Backup archives migration to Borg
Last weekend I found a number of encrypted hard-drives that were used to do periodic backups from 2006 to 2014. At the time, the backups were made using rsync with hard-links to save only one occurrence of the file if it was not changed since the last backup.
I wanted to check that everything was still there and upgrade this to a Borg repository so that I can profit from compression and deduplication to reduce these backup size further down and store them in a more secure way.
Check the backups
The backups were made using hard-links with one backup corresponding to one folder as follow :
$ ls backups/feronia/
back-2014-06-19T19:05:10/ back-2014-10-10T07:30:00/
back-2014-12-24T14:34:44/ current@
To check that the backups were still readable, I listed the content of the different folders and checked that some known configuration files were present and matched what was expected. This worked until I processed some backups done before I was using awesomewm, when I changed a lot of config files to match my usage instead of using the default ones.

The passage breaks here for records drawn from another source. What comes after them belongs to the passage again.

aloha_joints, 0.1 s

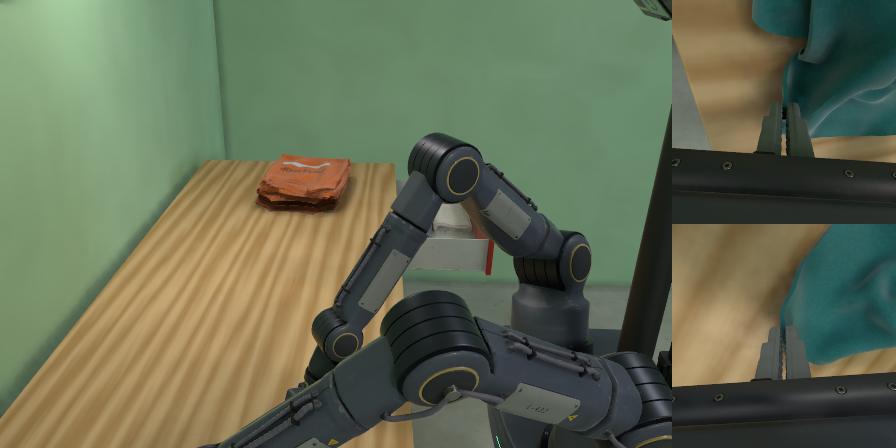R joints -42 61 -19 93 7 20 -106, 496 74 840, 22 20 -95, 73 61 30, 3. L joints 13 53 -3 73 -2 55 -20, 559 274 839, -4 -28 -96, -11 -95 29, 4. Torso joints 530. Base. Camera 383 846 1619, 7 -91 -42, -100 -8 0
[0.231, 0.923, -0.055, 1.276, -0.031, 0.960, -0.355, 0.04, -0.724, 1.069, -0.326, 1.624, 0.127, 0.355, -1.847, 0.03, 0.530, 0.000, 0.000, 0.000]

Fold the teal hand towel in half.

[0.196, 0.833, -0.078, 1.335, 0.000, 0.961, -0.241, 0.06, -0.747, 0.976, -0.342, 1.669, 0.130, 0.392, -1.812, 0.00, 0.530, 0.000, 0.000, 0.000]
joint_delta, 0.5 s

All in all, the backups were still good and readable, I could use these as a basis for the transition to a more robust and space-efficient system.
I saw a number of freezes during the check I interpreted as signs of old age for the spinning rust.
Initialize the Borg backup
The first step is to initialize the borg repository. We will put it on one of the known good backup drive that still has some room. To estimate the space needed for the backups, I took the size of the most recent backup and multiplied by two, as I know that I did not delete a lot of files and that the deduplication will reduce the size of the old backups that contained a lot of checked-out subversion repositories.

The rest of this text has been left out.